Overbay also describes what he calls an “inquisition” that began shortly after his arrival, with prospective hires now being asked to state their position on same-sex marriage, with their employment hinging on the answer. (Asbury President Sandra Gray’s office did not respond to an e-mail request for comment.) Giberson says the same litmus test has been applied at Eastern Nazarene College and elsewhere.
Overbay, who describes himself as a “Christian agnostic” and says that he has come closer to believing again since leaving Asbury’s toxic environment behind, still believes that a genuine Christian liberal arts education ought to be possible.
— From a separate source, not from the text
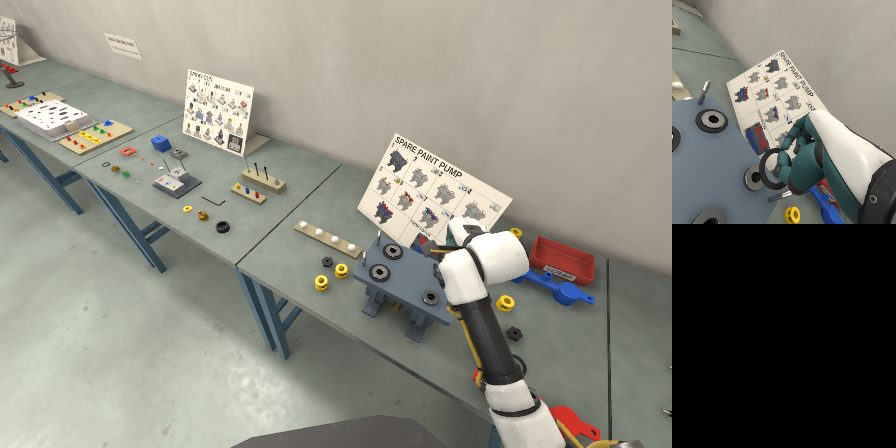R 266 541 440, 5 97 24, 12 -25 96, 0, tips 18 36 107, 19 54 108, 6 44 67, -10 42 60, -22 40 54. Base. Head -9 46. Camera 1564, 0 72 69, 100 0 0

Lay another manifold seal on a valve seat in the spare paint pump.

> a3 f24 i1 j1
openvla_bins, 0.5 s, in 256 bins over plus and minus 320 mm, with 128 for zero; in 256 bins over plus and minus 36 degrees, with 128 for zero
With the departure of professors like Overbay and Wheeler, LGBTQ students and those who do not hold hardline conservative political and/or theological views—or those who are simply questioning aspects of their faith—are losing the possibility of confiding in the kind of understanding and nonjudgmental professor that’s increasingly difficult to spot on evangelical campuses.
Overbay, Wheeler, and Giberson are among a small group of former insiders willing and able to speak publicly about their experiences because they’ve moved on to more open environments and aren’t bound by non-disparagement agreements. The majority of people RD contacted wouldn’t (or couldn’t) comment on the record, but the pain caused by these colleges and universities is palpable. As Richard Flory recently observed here on RD, “many lives have been ruined in the name of theological purity.” I, too, am pessimistic about the future of American evangelicalism, but I join him in his reminder that that future has not yet been written.
As the administrations at evangelical schools are acting on both ideological imperatives and financial incentives—donors often threaten to withhold funds, and parents may refuse to send their children if the schools fail to toe the line—the likelihood of effecting positive change through external pressure is minimal. The Hawkins case at Wheaton may yet prove to be the exception to the rule, as a number of insiders are holding out hope that she will be reinstated. Perhaps there’s even a slight chance of a broader reversal.
But whatever the outcome for Hawkins, the extent of the conservative crackdown on evangelical campuses is worth noting. One of the frustrations mentioned again and again by sources is how dishonest the schools have been about their motives for removing faculty and silencing dissent.
For those of us not directly tied to evangelical institutions of higher education, the least we can do in solidarity with the faculty caught up in witch-hunts and the students who are being deprived of an authentic liberal arts education (and in some cases bullied), is to let them know that we are paying attention, and that we are not indifferent. These stories of dissent and disagreement complicate any kind of “sea change” narrative about American evangelicalism moving toward moderation and openness. But whatever the future of American evangelicalism, I can’t help but wonder how many of my generational peers who chose evangelical higher education, given today’s climate, would have joined me at Ball State.